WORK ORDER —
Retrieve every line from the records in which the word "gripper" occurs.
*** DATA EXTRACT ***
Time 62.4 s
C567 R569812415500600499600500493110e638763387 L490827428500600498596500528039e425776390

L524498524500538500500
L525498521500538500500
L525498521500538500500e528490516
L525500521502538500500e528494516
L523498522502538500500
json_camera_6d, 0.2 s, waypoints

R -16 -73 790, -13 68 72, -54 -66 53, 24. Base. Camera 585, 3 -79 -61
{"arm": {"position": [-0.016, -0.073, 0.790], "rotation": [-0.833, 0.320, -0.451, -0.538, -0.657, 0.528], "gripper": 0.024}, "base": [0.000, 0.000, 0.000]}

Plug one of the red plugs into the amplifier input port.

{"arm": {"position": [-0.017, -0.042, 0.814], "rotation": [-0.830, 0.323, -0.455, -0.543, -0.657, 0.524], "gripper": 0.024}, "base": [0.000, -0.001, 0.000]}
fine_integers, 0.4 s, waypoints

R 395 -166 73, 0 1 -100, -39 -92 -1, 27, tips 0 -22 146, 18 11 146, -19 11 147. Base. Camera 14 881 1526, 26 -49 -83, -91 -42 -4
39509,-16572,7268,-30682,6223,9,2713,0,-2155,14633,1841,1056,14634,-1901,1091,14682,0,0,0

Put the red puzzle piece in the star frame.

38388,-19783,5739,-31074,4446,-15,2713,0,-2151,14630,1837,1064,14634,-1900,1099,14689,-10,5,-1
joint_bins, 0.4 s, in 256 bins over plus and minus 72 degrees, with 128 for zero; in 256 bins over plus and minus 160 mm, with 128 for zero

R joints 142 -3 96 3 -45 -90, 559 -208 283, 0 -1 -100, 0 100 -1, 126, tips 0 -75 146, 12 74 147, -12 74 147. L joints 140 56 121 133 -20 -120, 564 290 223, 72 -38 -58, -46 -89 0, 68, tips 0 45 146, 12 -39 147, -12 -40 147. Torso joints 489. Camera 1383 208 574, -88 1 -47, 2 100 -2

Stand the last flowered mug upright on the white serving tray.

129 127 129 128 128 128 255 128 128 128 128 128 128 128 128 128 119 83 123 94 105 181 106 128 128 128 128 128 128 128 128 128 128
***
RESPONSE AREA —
{"arm": {"position": [-0.016, -0.073, 0.790], "rotation": [-0.833, 0.320, -0.451, -0.538, -0.657, 0.528], "gripper": 0.024}, "base": [0.000, 0.000, 0.000]}
{"arm": {"position": [-0.017, -0.042, 0.814], "rotation": [-0.830, 0.323, -0.455, -0.543, -0.657, 0.524], "gripper": 0.024}, "base": [0.000, -0.001, 0.000]}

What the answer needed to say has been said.